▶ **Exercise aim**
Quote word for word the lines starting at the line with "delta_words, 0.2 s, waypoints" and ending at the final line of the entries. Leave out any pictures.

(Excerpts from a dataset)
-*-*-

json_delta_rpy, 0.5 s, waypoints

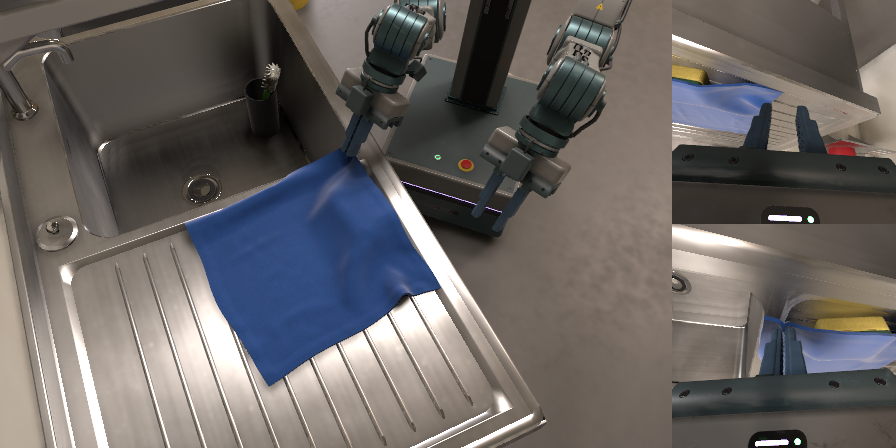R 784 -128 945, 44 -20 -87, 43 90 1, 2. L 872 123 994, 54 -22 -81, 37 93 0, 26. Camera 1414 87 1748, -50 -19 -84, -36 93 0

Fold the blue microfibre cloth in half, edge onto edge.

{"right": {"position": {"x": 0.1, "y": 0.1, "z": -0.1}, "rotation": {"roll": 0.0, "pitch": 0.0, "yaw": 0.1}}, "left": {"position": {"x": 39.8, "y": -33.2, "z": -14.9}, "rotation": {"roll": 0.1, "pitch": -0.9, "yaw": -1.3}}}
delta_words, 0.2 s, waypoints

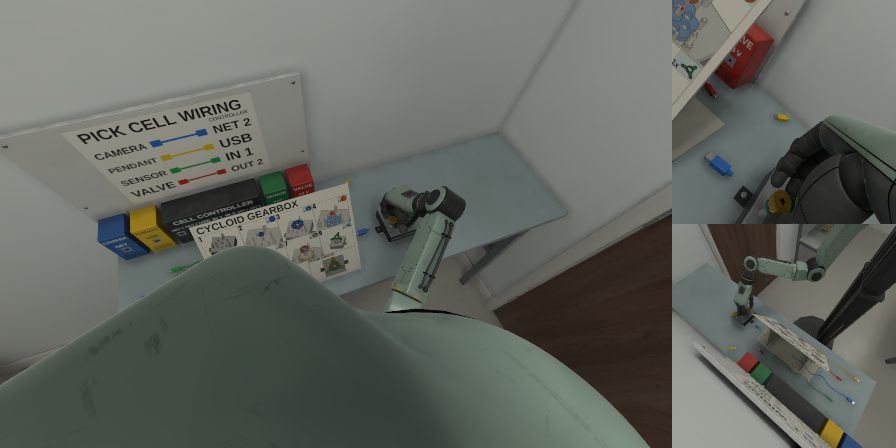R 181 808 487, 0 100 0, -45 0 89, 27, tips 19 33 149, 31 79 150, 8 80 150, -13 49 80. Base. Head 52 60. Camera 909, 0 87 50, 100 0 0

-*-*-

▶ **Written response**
delta_words, 0.2 s, waypoints

R 181 808 487, 0 100 0, -45 0 89, 27, tips 19 33 149, 31 79 150, 8 80 150, -13 49 80. Base. Head 52 60. Camera 909, 0 87 50, 100 0 0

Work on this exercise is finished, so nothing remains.